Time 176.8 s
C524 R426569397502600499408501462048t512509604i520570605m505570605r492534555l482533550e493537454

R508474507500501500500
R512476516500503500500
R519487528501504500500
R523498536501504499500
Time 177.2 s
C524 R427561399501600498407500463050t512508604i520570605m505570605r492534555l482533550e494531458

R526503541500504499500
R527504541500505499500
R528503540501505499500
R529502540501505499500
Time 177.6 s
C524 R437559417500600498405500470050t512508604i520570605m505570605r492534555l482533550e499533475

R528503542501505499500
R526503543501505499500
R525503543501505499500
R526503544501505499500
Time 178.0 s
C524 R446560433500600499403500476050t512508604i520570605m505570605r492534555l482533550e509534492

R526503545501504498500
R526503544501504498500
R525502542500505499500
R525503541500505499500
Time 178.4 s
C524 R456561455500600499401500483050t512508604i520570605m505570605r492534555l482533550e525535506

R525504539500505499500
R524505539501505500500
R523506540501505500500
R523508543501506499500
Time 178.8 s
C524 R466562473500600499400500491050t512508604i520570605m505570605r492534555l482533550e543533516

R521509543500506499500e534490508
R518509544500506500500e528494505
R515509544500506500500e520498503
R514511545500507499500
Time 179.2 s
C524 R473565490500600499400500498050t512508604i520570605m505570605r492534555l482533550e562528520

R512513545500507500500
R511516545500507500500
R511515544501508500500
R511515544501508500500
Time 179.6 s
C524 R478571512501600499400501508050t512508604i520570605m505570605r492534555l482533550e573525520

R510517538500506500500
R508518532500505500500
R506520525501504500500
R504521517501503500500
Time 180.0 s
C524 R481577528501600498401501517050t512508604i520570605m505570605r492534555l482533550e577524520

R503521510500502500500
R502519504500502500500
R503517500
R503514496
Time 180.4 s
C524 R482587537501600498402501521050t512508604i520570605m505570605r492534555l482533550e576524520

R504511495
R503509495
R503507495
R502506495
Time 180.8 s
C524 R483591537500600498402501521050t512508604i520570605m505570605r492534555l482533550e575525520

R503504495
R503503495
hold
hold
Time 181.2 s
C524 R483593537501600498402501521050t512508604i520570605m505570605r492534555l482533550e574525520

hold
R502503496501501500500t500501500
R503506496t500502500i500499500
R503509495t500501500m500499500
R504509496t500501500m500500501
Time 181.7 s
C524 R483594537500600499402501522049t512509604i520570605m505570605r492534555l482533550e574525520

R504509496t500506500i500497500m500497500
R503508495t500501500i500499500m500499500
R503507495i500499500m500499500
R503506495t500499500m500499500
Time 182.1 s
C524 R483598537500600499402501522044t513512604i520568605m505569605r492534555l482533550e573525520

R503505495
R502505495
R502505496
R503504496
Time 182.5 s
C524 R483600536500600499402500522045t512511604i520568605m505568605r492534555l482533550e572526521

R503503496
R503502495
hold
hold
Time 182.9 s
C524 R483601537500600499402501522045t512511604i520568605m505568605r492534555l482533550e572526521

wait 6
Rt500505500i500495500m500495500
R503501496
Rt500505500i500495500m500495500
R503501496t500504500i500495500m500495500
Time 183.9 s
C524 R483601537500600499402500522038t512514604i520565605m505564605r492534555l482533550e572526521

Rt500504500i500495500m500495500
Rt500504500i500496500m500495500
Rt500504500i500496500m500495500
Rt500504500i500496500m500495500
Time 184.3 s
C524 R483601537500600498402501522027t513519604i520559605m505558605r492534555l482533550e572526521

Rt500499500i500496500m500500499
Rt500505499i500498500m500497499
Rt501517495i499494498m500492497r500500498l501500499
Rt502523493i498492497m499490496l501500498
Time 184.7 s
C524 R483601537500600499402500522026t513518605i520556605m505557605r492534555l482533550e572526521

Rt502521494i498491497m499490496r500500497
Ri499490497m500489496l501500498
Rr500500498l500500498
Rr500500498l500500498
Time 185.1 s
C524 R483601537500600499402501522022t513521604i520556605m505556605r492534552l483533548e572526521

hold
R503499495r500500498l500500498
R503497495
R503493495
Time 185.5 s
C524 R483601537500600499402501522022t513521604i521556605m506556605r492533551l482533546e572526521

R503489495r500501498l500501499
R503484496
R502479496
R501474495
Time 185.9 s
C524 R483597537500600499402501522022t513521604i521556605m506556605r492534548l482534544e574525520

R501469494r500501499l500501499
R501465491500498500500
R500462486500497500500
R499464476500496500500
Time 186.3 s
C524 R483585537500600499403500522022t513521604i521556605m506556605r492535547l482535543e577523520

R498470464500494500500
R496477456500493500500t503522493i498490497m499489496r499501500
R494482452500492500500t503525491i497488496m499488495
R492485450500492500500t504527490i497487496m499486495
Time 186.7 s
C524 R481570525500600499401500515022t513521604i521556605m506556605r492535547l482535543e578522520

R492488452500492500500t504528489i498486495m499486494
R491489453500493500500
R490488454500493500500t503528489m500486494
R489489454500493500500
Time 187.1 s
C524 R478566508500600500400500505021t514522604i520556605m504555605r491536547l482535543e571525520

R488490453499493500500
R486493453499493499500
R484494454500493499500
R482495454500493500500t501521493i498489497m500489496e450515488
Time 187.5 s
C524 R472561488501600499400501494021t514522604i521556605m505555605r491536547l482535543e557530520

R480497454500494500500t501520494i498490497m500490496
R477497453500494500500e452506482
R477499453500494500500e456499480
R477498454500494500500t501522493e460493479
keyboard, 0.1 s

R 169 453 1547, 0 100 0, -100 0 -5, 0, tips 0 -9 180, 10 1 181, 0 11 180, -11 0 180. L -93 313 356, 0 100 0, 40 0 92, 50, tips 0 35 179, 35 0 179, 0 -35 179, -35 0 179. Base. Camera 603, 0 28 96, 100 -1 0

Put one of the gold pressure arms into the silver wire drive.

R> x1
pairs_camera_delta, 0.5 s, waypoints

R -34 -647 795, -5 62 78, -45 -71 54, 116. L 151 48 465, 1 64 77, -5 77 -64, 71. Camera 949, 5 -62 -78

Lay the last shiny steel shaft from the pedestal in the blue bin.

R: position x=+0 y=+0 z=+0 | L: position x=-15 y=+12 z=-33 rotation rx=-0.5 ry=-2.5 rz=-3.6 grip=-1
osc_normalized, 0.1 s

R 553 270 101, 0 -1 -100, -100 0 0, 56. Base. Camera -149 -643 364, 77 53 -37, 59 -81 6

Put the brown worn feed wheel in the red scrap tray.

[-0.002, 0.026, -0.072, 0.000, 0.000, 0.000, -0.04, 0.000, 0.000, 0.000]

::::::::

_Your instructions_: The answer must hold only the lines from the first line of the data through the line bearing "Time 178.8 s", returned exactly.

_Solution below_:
Time 176.8 s
C524 R426569397502600499408501462048t512509604i520570605m505570605r492534555l482533550e493537454

R508474507500501500500
R512476516500503500500
R519487528501504500500
R523498536501504499500
Time 177.2 s
C524 R427561399501600498407500463050t512508604i520570605m505570605r492534555l482533550e494531458

R526503541500504499500
R527504541500505499500
R528503540501505499500
R529502540501505499500
Time 177.6 s
C524 R437559417500600498405500470050t512508604i520570605m505570605r492534555l482533550e499533475

R528503542501505499500
R526503543501505499500
R525503543501505499500
R526503544501505499500
Time 178.0 s
C524 R446560433500600499403500476050t512508604i520570605m505570605r492534555l482533550e509534492

R526503545501504498500
R526503544501504498500
R525502542500505499500
R525503541500505499500
Time 178.4 s
C524 R456561455500600499401500483050t512508604i520570605m505570605r492534555l482533550e525535506

R525504539500505499500
R524505539501505500500
R523506540501505500500
R523508543501506499500
Time 178.8 s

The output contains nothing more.